As a teenager, I was too self-involved to consider whether my mother’s determined efforts at self-employment were a cautionary tale or whether she was a role model. She never sat me down to say “Don’t make the same mistakes I did.” How could she? How could she admit to the disappointments in her privileged life? After all, she had been blessed with a husband who was a “good provider” and six children she adored. However, despite her steady cheerfulness and determination to find intellectual satisfaction within her small confines, I think her frustrations seeped into my subconsciousness even at an early age. It is 1958 and there I am, a 6 year old in my kindergarten class picture defiantly wearing pants and suspenders.
My class had been asked the provocative question, “What Would You Like to Be?”
My answer already reflected resignation to the limited options for women and the ambivalence of Occupation: Housewife.
I replied, “I guess I’ll be a mother.”
This early skepticism has served me well over the decades as I implicitly absorbed the lessons of my mother and approached motherhood warily. I wanted both a family and a wage-earning career of my own. I also thought of my father and the exquisite pressure he must have felt to be that good provider. I realized that in a dual-income marriage provided flexibility. If either my husband’s or my job was not going well, we could get by on a single salary while one of us took some time off to regroup. And with both of us working – me as a physician, my husband as a financial planer – well, now that provided the rationale to split all that dreary housework right down the middle. Oh, I think I hear my husband is puttering in the kitchen and making dinner, time for me to fold the laundry and put it away.
The missing words in the following poem are anagrams (i.e. share the same letters like spot, post, stop) and the number of asterisks indicates the number of letters. Your job is to solve the missing words based on the above rules and the context of the poem. Scroll down for answers.

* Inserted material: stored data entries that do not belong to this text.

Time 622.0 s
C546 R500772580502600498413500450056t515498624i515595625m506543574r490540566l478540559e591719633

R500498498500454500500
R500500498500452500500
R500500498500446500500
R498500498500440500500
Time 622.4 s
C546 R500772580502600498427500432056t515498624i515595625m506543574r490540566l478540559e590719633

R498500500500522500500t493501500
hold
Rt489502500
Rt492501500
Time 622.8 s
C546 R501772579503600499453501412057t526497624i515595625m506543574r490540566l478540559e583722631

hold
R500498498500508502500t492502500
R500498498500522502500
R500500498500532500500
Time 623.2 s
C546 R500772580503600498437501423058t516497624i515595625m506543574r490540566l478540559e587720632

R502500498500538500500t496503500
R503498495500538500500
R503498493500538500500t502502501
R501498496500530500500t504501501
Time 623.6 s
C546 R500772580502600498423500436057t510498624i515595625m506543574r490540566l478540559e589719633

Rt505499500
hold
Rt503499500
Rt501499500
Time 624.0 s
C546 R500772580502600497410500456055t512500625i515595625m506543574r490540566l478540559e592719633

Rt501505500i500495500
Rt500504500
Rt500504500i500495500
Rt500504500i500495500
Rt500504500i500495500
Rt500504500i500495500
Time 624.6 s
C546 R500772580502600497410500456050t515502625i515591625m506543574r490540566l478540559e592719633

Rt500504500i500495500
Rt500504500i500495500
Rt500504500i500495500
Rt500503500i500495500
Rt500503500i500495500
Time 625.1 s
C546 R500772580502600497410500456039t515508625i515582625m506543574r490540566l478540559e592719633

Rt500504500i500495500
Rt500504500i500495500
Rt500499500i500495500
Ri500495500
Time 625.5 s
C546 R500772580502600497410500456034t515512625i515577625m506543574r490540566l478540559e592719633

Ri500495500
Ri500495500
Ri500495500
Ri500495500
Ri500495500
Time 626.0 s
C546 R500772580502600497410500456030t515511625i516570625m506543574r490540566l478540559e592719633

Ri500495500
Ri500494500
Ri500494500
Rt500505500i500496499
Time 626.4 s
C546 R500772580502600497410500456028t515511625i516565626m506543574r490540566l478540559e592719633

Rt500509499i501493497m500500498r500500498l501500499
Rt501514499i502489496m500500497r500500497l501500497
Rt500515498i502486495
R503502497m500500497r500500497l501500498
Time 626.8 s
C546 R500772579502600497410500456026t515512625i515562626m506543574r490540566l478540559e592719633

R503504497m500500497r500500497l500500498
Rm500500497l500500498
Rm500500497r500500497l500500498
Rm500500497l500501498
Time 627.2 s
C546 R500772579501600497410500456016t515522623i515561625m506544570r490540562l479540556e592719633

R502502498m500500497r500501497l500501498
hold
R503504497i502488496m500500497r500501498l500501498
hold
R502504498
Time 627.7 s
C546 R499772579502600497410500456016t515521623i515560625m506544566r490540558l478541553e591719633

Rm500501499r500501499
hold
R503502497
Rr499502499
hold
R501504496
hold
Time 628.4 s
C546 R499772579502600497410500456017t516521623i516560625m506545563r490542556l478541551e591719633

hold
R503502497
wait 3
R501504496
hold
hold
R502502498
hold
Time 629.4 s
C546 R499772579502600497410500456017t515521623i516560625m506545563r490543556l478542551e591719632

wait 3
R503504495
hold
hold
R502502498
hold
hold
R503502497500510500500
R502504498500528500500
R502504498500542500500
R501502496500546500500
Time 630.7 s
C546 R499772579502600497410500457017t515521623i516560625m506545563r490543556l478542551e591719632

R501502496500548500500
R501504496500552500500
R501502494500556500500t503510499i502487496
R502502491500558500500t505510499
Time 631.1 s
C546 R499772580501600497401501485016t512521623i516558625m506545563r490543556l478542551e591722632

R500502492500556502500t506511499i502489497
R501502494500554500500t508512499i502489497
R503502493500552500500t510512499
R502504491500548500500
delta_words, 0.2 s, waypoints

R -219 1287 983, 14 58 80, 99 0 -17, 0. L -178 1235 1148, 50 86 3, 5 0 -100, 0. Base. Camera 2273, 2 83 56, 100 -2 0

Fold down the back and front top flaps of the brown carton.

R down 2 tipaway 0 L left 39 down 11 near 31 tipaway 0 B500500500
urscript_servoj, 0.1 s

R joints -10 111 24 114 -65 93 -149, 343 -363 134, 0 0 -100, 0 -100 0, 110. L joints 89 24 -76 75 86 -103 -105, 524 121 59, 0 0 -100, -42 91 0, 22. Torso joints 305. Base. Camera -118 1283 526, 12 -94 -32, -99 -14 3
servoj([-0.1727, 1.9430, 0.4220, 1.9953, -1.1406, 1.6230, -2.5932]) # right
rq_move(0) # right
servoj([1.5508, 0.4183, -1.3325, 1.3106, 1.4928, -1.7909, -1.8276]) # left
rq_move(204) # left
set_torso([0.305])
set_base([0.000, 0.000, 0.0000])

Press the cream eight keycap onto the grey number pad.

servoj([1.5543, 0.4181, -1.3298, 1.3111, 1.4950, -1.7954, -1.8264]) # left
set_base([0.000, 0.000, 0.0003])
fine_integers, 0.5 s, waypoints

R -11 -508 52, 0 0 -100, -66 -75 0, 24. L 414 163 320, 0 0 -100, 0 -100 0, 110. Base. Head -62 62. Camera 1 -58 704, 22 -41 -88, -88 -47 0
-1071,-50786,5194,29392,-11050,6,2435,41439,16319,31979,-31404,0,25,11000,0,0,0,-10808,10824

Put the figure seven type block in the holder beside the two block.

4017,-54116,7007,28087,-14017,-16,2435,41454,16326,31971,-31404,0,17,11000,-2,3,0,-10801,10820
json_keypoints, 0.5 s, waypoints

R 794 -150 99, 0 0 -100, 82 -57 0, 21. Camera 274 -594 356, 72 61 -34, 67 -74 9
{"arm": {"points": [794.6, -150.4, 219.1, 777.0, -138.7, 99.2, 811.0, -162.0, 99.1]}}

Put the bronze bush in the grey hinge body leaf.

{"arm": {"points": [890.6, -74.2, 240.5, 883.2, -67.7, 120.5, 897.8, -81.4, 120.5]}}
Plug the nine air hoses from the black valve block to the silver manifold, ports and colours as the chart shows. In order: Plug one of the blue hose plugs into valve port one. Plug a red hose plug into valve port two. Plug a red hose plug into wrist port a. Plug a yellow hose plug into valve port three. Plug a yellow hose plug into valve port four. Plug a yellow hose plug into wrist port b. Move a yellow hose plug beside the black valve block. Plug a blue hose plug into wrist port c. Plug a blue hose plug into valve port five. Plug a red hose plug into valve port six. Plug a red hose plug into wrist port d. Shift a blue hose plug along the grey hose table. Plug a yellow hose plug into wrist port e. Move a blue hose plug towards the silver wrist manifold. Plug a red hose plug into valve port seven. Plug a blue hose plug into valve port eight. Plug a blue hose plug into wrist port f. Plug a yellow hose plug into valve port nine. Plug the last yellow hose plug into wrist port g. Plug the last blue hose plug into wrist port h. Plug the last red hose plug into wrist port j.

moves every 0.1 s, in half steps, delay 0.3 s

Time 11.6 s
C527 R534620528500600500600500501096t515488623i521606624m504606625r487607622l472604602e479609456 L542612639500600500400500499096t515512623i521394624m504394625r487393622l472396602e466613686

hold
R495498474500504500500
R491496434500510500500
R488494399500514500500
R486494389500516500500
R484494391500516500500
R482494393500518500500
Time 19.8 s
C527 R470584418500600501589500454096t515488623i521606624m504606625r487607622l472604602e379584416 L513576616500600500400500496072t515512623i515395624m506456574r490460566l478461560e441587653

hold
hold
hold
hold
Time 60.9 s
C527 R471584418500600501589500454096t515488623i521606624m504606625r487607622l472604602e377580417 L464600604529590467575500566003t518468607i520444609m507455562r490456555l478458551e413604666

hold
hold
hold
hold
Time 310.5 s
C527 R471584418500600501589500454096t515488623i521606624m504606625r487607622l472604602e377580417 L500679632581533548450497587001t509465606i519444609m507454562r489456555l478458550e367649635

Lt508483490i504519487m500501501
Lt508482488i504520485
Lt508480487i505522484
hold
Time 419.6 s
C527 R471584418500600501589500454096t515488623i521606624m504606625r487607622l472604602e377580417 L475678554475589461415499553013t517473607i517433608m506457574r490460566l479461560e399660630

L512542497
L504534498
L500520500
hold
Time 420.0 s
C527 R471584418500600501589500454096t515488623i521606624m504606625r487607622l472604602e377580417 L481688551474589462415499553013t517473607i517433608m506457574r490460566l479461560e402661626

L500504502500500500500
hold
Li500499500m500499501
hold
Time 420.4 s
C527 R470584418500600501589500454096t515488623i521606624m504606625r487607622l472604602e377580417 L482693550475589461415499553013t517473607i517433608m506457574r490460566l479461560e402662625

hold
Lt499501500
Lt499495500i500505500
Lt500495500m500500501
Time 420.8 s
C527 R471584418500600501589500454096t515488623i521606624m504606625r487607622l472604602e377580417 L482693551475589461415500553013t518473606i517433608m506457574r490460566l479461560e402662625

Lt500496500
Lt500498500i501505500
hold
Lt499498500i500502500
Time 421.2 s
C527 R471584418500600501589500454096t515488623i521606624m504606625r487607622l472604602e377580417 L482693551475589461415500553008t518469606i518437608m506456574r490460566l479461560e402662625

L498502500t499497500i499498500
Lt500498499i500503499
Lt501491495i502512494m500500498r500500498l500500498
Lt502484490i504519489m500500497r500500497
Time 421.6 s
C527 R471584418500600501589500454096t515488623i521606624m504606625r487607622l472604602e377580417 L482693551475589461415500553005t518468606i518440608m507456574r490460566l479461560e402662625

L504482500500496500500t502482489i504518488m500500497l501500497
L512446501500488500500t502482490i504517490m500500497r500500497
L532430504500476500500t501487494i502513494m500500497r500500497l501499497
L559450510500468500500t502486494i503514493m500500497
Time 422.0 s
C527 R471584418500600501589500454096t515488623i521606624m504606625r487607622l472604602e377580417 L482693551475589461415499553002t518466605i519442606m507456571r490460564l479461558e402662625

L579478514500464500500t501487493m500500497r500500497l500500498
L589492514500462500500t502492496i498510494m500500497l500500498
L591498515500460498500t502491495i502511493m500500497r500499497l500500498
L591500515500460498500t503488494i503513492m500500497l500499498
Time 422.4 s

1940s college women might have ******* to a career and a Room of Their Own
But the feminine mystique suggested that these desires were overblown.
Society ******* the housewife’s life as the paragon of undiluted domestic bliss.
With a husband, children, and a suburban home, a woman should find nothing amiss.
To be unhappy amid all her material comforts, how could she possible dare?
But it was this very guilt that contributed to her existential *******.
You see, all those *******, laundry and mindless chores came at quite a cost
A woman’s intellectual energy slowly dissipated and then was totally lost.